If a customer orders a Sex On The Beach, a Vodka Red Bull or straws and coke in their George T. Stagg Manhattan? If you sell it, you give it to them, stop being an arrogant ponce just because you know how to mix a couple of drinks. As long as a customer is not being a tit, we are in the service industry, and we should be doing our best to serve our customers needs. We might not approve of that Apple Sourz and Zacapa Mojito we have been asked to make, but that might be the best drink the customer has ever had. As well as this, the good service will get them talking up you and your bar, instead of complaining to their mates about the elitist wanker behind the bar.
"Pre-Prohibition" - If you have just recently read the Bon Vivants guide, Tom Bullocks book or Forgotten Cocktails then by all means use this new found knowledge to re-create great old drinks, but please don't force these drinks on people who are obviously going to hate an albeit lovely blend of Maraschino, gin, Chartreuse and lime so just make the drink for the customer, not for you.
"The 6th Month Bartender Syndrome" - We don't know what the hell it is but somewhere around the 6 month mark of being behind the stick, some sort of disease infects them with an urge to think of themselves as the greatest bartender of all time, telling you endlessly where they work, and asking for drinks from their bars' menu, that you are obviously not going to know. Not only this, but with it comes the need to solely order Old Fashioneds, Martinis anything generally stirred down at the busiest point of the night in as many bars as possible. We're all for being keen, we like you talking to us and asking questions, but maybe tone it down a bit.
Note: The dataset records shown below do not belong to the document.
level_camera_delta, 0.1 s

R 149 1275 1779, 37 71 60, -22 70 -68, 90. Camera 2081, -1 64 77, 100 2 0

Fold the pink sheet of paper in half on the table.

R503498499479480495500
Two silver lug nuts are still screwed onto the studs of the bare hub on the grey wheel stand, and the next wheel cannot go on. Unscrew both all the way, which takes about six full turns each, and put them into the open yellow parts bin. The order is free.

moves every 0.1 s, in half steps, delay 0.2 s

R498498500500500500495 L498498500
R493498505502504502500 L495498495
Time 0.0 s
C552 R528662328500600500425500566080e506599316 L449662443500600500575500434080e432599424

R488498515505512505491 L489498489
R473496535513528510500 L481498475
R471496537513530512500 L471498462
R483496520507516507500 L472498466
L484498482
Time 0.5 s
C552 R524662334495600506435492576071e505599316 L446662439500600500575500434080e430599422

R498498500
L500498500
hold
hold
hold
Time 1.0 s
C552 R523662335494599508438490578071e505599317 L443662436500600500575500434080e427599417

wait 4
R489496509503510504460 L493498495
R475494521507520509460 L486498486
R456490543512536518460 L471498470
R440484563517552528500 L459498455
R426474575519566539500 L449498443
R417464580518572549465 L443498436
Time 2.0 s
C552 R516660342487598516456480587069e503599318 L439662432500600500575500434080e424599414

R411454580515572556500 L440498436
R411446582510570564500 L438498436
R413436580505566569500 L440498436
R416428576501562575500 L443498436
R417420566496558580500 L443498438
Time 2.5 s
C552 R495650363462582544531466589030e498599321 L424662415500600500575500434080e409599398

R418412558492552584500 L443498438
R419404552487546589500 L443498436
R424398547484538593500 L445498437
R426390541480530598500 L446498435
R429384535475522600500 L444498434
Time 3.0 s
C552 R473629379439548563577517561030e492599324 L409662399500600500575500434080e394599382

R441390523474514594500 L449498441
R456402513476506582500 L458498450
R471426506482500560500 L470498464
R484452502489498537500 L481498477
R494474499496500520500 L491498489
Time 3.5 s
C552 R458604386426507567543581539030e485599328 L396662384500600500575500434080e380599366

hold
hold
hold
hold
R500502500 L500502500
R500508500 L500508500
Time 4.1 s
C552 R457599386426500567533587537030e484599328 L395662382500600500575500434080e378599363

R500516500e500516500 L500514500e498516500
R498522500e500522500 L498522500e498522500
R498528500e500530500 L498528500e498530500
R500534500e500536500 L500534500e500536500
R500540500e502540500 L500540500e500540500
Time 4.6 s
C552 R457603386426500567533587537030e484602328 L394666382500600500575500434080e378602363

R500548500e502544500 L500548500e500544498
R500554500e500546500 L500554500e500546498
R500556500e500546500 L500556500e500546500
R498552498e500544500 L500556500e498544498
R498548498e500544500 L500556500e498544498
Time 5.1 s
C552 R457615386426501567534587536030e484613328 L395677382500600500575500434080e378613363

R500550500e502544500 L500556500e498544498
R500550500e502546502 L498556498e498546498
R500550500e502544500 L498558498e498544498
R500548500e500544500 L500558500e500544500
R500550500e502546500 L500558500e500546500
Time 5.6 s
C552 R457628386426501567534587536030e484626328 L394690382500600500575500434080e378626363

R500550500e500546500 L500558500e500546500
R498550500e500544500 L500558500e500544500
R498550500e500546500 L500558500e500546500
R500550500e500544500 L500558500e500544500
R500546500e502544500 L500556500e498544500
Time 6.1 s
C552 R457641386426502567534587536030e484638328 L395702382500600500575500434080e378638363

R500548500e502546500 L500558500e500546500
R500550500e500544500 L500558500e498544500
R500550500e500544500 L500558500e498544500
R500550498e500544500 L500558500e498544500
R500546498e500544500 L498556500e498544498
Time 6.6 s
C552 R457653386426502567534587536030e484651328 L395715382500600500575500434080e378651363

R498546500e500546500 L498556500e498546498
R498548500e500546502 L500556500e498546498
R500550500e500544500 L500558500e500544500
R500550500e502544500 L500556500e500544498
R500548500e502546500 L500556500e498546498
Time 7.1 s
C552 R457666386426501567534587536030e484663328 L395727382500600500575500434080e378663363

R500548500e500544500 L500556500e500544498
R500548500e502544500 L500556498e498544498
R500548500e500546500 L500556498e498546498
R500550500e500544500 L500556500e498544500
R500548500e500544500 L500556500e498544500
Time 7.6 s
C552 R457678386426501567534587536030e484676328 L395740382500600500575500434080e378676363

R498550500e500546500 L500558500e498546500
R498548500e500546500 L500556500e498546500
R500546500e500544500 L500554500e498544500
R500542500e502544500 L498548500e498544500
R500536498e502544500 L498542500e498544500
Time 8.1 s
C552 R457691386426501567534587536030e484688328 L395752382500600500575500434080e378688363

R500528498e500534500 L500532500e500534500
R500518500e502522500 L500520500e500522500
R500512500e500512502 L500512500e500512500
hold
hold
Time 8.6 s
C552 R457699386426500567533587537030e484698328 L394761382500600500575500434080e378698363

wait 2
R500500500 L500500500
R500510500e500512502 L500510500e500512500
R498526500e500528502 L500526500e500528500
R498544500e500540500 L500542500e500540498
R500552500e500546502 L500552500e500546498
The worst thing is, the reason we know about this syndrome is because all of us have been there. The shame.
"Straw-tini" - We know this contradicts our own point slightly, but this is a little more specific, in that please don't ask the bartender specifically to salt the rim of a Margarita or sugar the rim of a Sidecar, done with meticulous accuracy, only to drop a straw in it. Just please think for one second how fucking annoying it is.
So there it is. We may come back to this list from time to time, as we're already thinking of other things to write about. We're off to make Red Bull and Aftershock daiquiris with big smiles on our faces. Would you like a straw in that?